Carrie Fisher tinha 19 anos quando interpretou a Princesa Leia pela primeira vez em 1977, em Star Wars Episódio IV: Uma Nova Esperança. 39 anos depois, em Rogue One: Uma História Star Wars, Leia volta com a mesma aparência de 1977. Detalhe: não é Carrie Fisher na cena, mas sim a atriz Indvild Deila, que recriou a Fisher de 19 anos com a técnica de ‘recriação humana digital’.

Essa é a nova tendência de Hollywood para preservar a aparência dos personagens, seja para que eles possam continuar com as suas carreiras, ou para proteger a história em caso de futuras sequências ou novos filmes.

 

 

Em busca da preservação digital

 

Amy Winehouse, cantora que faleceu em 2011, vai sair em turnê em 2019 para arrecadar fundos para a sua fundação. Isso vai acontecer com a ajuda de um holograma que vai recriar a cantora, com a tecnologia de escaneamento de réplicas digitais em 3D. Para essa recriação, foram utilizados todos os vídeos de concertos e fotografias, o que serve para dar vida a uma nova versão da cantora.

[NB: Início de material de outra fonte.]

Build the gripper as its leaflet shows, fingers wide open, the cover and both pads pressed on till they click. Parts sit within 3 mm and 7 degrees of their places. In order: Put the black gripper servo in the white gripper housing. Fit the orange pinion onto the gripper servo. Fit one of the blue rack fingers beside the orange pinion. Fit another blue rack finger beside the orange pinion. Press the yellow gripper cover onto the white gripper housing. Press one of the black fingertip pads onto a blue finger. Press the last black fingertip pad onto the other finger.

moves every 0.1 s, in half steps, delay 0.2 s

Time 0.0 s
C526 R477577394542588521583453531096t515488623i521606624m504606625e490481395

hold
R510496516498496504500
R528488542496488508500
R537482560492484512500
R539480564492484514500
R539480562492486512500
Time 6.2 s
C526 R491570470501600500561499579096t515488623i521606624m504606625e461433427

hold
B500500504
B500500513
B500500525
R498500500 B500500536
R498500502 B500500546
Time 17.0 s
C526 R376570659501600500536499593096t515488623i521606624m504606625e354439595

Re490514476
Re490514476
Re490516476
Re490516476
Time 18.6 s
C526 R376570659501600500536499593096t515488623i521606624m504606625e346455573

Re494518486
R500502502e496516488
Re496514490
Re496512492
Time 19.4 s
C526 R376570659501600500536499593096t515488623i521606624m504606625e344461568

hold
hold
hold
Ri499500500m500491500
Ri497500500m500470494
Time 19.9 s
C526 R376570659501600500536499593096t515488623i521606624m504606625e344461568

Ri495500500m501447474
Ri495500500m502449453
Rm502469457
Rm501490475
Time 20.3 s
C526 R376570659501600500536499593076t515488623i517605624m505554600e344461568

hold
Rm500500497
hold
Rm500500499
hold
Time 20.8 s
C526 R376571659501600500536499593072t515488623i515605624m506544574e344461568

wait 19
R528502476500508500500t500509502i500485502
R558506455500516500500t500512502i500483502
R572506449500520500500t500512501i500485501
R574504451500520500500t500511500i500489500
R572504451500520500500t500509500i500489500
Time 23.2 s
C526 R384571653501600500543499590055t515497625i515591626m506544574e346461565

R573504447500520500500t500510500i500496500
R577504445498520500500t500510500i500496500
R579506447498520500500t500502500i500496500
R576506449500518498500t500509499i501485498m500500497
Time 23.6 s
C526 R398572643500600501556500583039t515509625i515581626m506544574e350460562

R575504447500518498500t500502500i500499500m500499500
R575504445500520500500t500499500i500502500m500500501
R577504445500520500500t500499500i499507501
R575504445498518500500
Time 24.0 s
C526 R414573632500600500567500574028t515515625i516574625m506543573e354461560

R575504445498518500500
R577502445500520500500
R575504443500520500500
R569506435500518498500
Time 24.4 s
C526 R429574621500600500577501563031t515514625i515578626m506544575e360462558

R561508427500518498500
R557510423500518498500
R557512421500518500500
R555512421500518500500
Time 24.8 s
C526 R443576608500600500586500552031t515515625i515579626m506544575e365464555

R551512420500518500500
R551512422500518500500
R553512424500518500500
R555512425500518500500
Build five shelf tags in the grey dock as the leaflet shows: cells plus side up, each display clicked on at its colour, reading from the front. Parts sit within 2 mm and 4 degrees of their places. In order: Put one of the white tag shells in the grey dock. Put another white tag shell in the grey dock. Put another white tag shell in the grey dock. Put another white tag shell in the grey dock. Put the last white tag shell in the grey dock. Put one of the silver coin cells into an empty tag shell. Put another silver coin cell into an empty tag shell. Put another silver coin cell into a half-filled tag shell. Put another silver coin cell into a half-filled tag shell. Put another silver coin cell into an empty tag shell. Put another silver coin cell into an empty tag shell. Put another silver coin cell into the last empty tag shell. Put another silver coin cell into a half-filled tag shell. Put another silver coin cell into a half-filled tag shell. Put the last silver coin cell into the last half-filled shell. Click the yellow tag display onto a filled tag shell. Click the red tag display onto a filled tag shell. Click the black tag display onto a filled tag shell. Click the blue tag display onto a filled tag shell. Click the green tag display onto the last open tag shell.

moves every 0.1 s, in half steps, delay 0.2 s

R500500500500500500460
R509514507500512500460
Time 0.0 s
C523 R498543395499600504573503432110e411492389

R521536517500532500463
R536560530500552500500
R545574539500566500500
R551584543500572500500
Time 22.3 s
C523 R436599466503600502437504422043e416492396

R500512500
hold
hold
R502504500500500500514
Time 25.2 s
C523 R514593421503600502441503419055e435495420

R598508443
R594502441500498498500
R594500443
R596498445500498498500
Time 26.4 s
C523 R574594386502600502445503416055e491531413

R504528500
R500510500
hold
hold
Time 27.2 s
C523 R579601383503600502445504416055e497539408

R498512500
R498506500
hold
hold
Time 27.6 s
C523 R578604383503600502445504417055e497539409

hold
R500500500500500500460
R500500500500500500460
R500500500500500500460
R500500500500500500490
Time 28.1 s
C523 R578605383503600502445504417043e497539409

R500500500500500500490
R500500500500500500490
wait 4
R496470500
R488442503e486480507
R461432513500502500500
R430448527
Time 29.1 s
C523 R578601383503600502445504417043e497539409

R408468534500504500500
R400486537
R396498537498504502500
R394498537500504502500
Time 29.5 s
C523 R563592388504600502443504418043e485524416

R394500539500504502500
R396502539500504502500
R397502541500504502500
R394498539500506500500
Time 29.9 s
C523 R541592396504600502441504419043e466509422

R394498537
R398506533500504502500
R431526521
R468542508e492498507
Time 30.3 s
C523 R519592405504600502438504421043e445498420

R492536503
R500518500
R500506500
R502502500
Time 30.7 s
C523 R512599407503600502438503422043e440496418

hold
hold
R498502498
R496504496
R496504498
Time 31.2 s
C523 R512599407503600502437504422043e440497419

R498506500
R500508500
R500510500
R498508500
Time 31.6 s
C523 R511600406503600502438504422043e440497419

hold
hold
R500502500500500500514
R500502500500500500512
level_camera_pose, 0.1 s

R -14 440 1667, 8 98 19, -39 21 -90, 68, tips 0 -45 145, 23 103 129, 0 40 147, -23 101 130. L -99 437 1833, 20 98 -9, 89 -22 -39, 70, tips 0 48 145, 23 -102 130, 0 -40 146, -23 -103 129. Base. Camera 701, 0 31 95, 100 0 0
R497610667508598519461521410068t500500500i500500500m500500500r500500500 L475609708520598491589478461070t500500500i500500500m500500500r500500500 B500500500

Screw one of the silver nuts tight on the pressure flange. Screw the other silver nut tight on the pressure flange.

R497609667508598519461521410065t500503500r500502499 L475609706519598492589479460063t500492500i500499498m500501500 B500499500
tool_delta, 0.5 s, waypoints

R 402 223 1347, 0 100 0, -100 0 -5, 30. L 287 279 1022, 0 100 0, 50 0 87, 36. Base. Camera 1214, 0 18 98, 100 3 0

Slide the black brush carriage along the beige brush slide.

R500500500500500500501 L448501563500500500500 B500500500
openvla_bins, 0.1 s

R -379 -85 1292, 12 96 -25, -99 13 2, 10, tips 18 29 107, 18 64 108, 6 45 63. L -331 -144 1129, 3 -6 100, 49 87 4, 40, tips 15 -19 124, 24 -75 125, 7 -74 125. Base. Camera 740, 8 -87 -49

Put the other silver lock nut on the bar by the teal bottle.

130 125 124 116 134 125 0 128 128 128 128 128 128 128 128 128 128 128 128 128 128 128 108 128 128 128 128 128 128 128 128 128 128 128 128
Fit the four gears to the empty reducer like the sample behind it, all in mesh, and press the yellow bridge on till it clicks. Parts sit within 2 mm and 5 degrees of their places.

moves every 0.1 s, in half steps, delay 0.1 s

A Digital Domain é uma das empresas que trabalham nessa tecnologia, trabalhando com alguns estúdios de Hollywood que querem garantir sequências e novas histórias com aqueles atores, e evitando cenários como o da própria Carrie Fisher, que faleceu deixando material para o último filme da atual trilogia Star Wars.

A Disney começou em 2018 a escanear todos os atores principais da saga Star Wars, para conservá-los no formato digital em caso de necessidade. E só começou a fazer isso diante da inesperada morte de Fisher.

O escaneamento é feito com uma esfera com centenas de luzes LED personalizadas, que captura os rostos dos atores por diversos ângulos, gravando várias imagens em segundos, criando um arquivo completo do rosto da pessoa, com elevado nível de detalhes.

 

 

O sistema também emula uma grande quantidade de condições de luz, colocando o ator digital em todos os tipos de situações, trabalhando com sombras, iluminação, mudança de fluxo sanguíneo no rosto e até os processos de envelhecimento e rejuvenescimento.

É possível ajustar vários detalhes, abrindo um leque de possibilidades enorme, podendo assim substituir de vez os efeitos artesanais de máscaras ou maquiagens.

O escaneamento de um rosto leva pelo menos dois dias completos para captura de expressões e movimentos. Isso gera entre 5 TB e 10 TB de informações. E estou falando apenas do rosto.

Esta tecnologia está disponível por enquanto apenas para os estúdios de cinema e atores que podem investir muito dinheiro para preservar a sua imagem, que pode ser herdada por sua família para que sigam recebendo os louros do seu sucesso depois de sua morte.

O ideal é contratar o serviço enquanto o ator ainda é jovem, pois a margem de manobra é consideravelmente menor. Porém, em casos específicos, como foi o de Samuel L. Jackson, que foi rejuvenescido para Capitã Marvel, a técnica pode oferecer resultados muito interessantes.

 

 

Porém, nem tudo é perfeito. Capturar o movimento do corpo e da pele ainda é o grande desafio dos artistas visuais, por causa de sua complexidade. Algumas recriações digitais simplesmente não são perfeitas, como foi o caso de Wilhuff Tarkin no mesmo Rogue One.

Para resolver o problema, o trabalho é ainda mais minucioso e complexo, pois exige edição de cada fotograma, corrigindo os pequenos detalhes, como movimento dos lábios, a pele, rugas e expressões dos olhos, entre outros. E assim o trabalho volta ser basicamente artesanal.

Ainda é uma tecnologia que dá os seus primeiros passos, mesmo com altos custos. Mas no futuro será tão natural como qualquer outro efeito visual atual.